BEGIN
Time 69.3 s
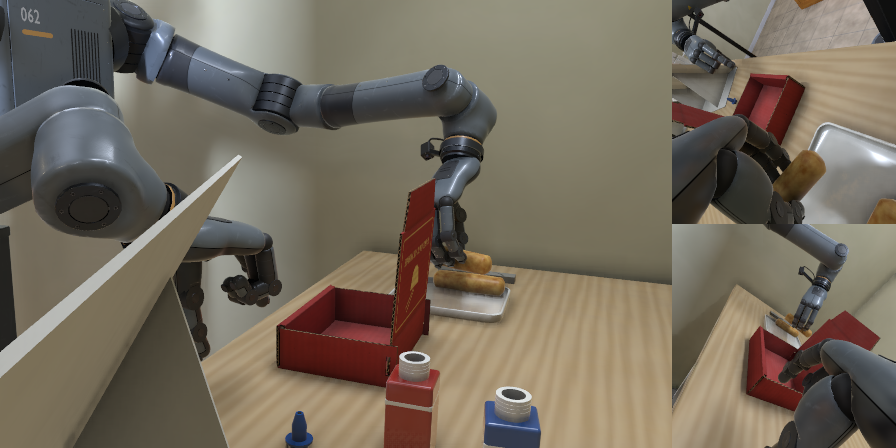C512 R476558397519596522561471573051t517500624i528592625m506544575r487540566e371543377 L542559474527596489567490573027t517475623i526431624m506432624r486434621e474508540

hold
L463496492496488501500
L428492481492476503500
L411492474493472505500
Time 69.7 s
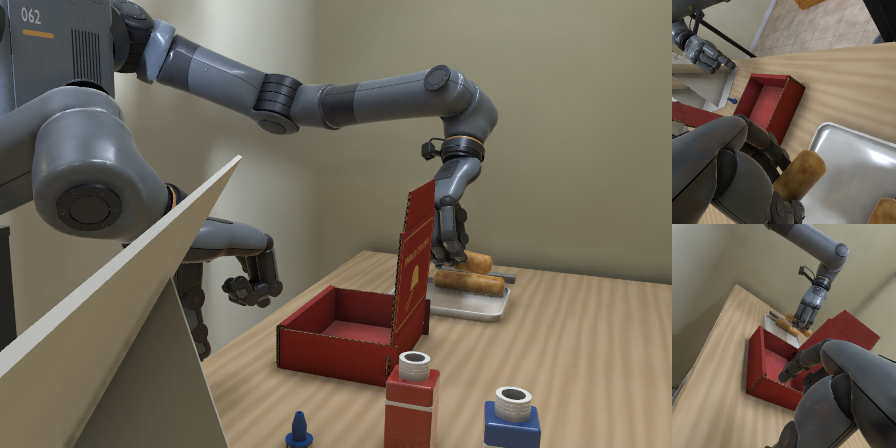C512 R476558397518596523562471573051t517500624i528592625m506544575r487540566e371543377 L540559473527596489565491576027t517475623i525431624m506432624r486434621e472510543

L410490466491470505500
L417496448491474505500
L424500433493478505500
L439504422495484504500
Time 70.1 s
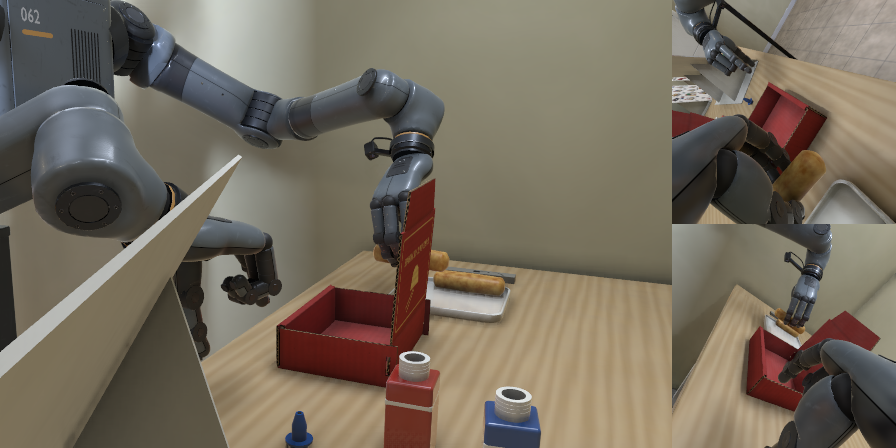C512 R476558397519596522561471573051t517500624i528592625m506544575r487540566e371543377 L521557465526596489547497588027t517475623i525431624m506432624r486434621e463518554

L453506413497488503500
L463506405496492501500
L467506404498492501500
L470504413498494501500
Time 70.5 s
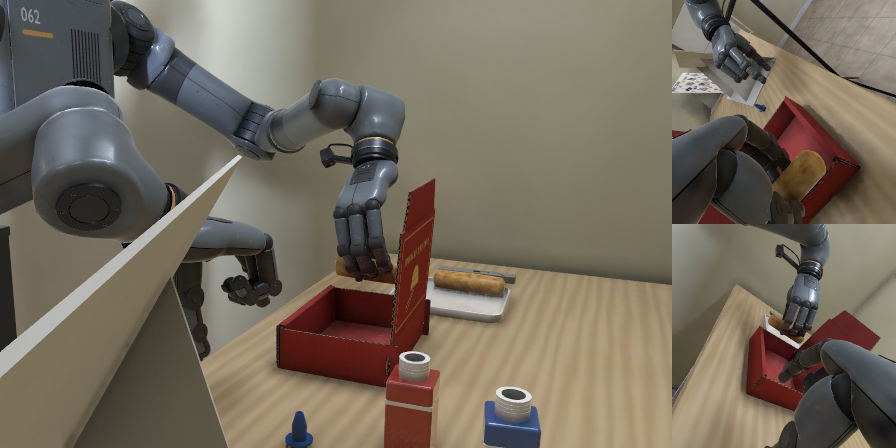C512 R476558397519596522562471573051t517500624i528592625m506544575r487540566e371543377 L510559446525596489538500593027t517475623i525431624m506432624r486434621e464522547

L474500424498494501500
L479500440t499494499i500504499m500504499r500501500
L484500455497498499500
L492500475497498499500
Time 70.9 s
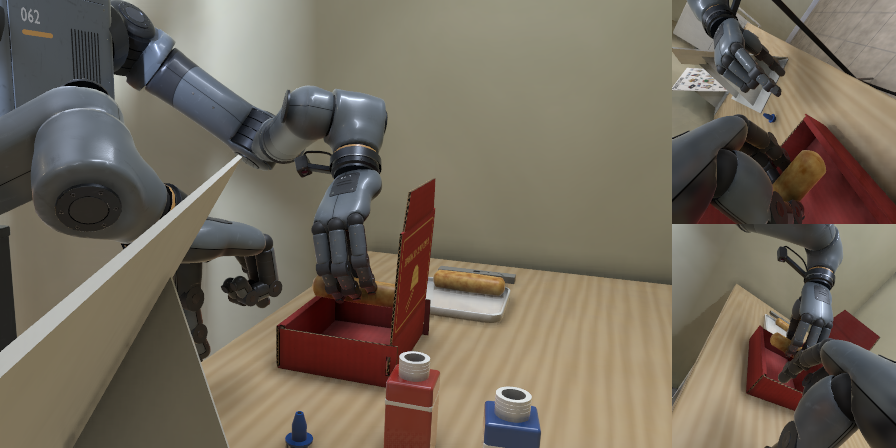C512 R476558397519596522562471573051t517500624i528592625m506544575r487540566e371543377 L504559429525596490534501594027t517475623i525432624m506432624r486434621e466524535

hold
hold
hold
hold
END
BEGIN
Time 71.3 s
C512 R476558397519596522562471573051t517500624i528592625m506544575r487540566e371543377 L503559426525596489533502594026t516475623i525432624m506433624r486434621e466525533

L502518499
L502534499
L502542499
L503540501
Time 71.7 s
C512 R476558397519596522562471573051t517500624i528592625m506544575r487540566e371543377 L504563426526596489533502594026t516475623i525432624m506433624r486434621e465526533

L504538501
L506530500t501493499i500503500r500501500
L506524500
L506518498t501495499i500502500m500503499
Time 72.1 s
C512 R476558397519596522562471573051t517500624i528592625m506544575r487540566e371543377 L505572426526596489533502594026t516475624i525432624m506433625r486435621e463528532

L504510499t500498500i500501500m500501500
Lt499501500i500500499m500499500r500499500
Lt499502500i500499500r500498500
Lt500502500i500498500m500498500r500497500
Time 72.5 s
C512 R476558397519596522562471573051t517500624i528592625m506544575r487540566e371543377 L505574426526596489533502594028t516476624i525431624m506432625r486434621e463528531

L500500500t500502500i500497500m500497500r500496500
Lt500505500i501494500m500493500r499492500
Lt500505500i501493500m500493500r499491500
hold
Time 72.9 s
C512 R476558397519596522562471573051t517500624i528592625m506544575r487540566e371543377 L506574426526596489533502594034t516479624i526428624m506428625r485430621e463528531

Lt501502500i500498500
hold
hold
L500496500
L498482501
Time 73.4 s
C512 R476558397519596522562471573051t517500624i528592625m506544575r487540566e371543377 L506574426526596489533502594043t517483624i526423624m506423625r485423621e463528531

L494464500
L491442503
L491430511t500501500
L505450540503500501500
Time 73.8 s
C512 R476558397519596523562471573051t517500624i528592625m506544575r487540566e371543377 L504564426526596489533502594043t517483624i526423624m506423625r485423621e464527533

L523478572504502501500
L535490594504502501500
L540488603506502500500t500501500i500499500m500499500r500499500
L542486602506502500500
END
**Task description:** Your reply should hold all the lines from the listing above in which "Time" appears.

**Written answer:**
Time 69.3 s
Time 69.7 s
Time 70.1 s
Time 70.5 s
Time 70.9 s
Time 71.3 s
Time 71.7 s
Time 72.1 s
Time 72.5 s
Time 72.9 s
Time 73.4 s
Time 73.8 s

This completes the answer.